Metagenome-Assembled Genomes of Pig Fecal Samples in Nine European Countries: Insights into Antibiotic Resistance Genes and Viruses

Abstract

Gut microbiota plays a crucial role in the health and productivity of pigs. However, the spread of antibiotic resistance genes (ARGs) and viruses within the pig intestinal microbiota poses significant threats to animal and public health. This study utilized 181 pig samples from nine European countries and employed metagenomic assembly methods to investigate the dynamics and distribution of ARGs and viruses within the pig intestinal microbiota, aiming to observing their associations with potential bacterial hosts. We identified 4605 metagenome-assembled genomes (MAGs), corresponding to 19 bacterial phyla, 97 families, 309 genera, and a total of 449 species. Additionally, 44 MAGs were classified as archaea. Analysis of ARGs revealed 276 ARG types across 21 ARG classes, with Glycopeptide being the most abundant ARG class, followed by the class of Multidrug. Treponema D sp016293915 was identified as a primary potential bacterial host for Glycopeptide.
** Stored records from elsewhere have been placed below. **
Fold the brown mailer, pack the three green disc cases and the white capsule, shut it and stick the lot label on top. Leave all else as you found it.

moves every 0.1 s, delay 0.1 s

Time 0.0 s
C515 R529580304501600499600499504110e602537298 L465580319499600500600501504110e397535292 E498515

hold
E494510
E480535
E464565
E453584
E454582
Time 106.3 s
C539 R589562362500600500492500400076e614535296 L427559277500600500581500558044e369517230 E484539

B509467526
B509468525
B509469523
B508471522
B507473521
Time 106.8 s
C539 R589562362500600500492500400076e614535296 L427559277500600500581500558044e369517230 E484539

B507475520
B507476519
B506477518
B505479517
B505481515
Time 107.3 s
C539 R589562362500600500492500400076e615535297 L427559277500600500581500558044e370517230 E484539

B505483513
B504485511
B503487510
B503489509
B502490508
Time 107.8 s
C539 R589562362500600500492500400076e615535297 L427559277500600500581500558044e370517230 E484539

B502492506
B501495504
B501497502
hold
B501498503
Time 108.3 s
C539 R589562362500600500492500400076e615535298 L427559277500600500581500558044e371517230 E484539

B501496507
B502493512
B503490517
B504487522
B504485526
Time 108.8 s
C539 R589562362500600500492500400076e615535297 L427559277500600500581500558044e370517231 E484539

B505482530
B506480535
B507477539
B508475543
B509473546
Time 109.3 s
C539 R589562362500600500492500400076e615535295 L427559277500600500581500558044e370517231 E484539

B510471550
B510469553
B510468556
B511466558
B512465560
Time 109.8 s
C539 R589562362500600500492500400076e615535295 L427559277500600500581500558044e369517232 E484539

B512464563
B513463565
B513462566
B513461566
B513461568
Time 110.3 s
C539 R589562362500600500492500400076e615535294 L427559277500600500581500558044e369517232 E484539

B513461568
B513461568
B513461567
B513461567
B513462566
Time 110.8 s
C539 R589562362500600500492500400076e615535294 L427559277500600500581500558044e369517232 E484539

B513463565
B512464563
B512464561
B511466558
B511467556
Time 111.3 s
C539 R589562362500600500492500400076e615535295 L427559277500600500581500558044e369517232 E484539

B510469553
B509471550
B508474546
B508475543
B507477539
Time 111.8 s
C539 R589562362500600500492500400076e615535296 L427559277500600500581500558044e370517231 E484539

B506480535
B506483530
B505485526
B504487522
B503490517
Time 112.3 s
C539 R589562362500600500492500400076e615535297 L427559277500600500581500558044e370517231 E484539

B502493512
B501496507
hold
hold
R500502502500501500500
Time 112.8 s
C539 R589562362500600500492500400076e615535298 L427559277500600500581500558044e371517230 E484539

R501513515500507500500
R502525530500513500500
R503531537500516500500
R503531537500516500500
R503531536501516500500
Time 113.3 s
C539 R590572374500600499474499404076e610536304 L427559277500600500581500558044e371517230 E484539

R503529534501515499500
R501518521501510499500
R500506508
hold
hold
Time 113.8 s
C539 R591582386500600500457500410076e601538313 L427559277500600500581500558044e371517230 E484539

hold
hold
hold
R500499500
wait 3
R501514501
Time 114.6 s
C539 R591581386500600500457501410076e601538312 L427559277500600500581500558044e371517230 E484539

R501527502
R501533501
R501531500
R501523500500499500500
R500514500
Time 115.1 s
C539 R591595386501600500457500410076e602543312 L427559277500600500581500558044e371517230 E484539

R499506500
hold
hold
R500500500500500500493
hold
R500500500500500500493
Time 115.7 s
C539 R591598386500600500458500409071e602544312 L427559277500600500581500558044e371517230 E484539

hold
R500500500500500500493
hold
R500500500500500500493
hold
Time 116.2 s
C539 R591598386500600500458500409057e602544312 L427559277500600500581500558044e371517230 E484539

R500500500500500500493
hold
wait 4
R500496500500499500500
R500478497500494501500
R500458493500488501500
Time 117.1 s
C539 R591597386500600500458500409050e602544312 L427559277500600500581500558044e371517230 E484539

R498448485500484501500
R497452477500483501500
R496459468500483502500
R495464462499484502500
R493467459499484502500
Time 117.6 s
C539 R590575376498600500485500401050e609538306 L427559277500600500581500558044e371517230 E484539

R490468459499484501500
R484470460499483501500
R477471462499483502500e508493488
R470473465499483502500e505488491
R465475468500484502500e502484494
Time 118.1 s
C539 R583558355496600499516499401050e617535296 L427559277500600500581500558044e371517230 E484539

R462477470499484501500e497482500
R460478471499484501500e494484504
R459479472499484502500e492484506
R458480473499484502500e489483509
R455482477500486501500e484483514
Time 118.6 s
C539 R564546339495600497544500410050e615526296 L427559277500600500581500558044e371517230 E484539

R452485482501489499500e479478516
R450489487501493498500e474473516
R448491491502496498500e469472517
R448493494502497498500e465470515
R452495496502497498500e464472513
Aligning nucleotide sequences with a viral database, we identified 1044 viruses. Among the viral genome families, Peduoviridae and Intestiviridae were the most prevalent, with CAG-914 sp000437895 being the most common potential host species for both. These findings highlight the importance of MAGs in enhancing our understanding of the gut microbiome, revealing microbial diversity, antibiotic resistance, and virus-bacteria interactions. The data analysis for the article was based on the public dataset PRJEB22062 in the European Nucleotide Archive.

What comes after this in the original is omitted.